External SaaS platform

Tabular

Mailchimp

External SaaS platform

Tabular

Marketo

External SaaS platform

Tabular

Microsoft Teams

External SaaS platform

Tabular

Mixpanel

External SaaS platform

Tabular

Okta

External SaaS platform

Tabular

Salesforce

External SaaS platform

Tabular

Salesforce Marketing Cloud

External SaaS platform

Tabular

Salesforce Pardot

External SaaS platform

Tabular

SAP OData

External SaaS platform

Tabular

SendGrid

External SaaS platform

Tabular

ServiceNow

External SaaS platform

Tabular

Singular

External SaaS platform

Tabular

Slack

External SaaS platform

Tabular

Stripe

External SaaS platform

Tabular

Trend Micro

External SaaS platform

Tabular

Typeform

External SaaS platform

Tabular

Veeva

External SaaS platform

Tabular

Zendesk

External SaaS platform

Tabular

Zendesk Chat

External SaaS platform

Tabular

Zendesk Sell

External SaaS platform

Tabular

Zendesk Sunshine

External SaaS platform

Tabular

Zoom Meetings

External SaaS platform

Tabular

For instructions on how to import data and information regarding input data requirements, such as the maximum file size for images, see Create a dataset.

Canvas also provides several sample datasets in your application to help you get started. To learn more about the SageMaker-provided sample datasets you can experiment with, see Use sample datasets.

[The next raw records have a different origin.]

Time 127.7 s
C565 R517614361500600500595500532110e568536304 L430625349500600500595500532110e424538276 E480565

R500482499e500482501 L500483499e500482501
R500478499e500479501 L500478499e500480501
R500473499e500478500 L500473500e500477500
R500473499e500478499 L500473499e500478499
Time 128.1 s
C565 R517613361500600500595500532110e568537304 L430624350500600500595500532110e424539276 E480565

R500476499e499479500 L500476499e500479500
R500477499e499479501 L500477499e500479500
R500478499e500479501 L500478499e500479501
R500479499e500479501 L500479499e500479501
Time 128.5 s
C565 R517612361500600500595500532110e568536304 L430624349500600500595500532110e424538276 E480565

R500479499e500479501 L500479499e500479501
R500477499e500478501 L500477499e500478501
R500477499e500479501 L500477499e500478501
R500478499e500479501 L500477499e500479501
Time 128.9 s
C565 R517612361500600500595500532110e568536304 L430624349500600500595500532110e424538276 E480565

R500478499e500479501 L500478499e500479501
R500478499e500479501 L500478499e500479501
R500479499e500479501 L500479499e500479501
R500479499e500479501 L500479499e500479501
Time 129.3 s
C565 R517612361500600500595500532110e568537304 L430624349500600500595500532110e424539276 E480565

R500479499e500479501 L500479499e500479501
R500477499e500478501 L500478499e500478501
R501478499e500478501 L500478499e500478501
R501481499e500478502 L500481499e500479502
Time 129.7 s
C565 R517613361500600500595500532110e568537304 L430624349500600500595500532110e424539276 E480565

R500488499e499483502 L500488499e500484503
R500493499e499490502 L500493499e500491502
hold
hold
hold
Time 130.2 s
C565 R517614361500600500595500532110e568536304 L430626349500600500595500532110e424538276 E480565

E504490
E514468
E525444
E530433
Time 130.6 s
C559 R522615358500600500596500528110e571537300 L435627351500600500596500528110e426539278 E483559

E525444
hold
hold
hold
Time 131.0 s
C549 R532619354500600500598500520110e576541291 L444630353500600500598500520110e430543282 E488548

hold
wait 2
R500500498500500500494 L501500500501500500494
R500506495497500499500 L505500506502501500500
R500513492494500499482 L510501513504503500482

After you import a dataset into Canvas, you can update the dataset at any time. You can do a manual update or you can set up a schedule for automatic dataset updates. For more information, see Update a dataset.

For more information specific to each dataset type, see the following sections:

Tabular

To import data from an external data source (such as a Snowflake database or a SaaS platform), you must authenticate and connect to the data source in the Canvas application. For more information, see Connect to data sources.

If you want to import datasets larger than 5 GB from Amazon S3 into Canvas, you can achieve faster sampling by using Amazon Athena to query and sample the data from Amazon S3.

After creating datasets in Canvas, you can prepare and transform your data using the data preparation functionality of Data Wrangler. You can use Data Wrangler to handle missing values, transform your features, join multiple datasets into a single dataset, and more. For more information, see Data preparation.

Tip

As long as your data is arranged into tables, you can join datasets from various sources, such as Amazon Redshift, Amazon Athena, or Snowflake.

Image

For information about how to edit an image dataset and perform tasks such as assigning or reassigning labels, adding images, or deleting images, see Edit an image dataset.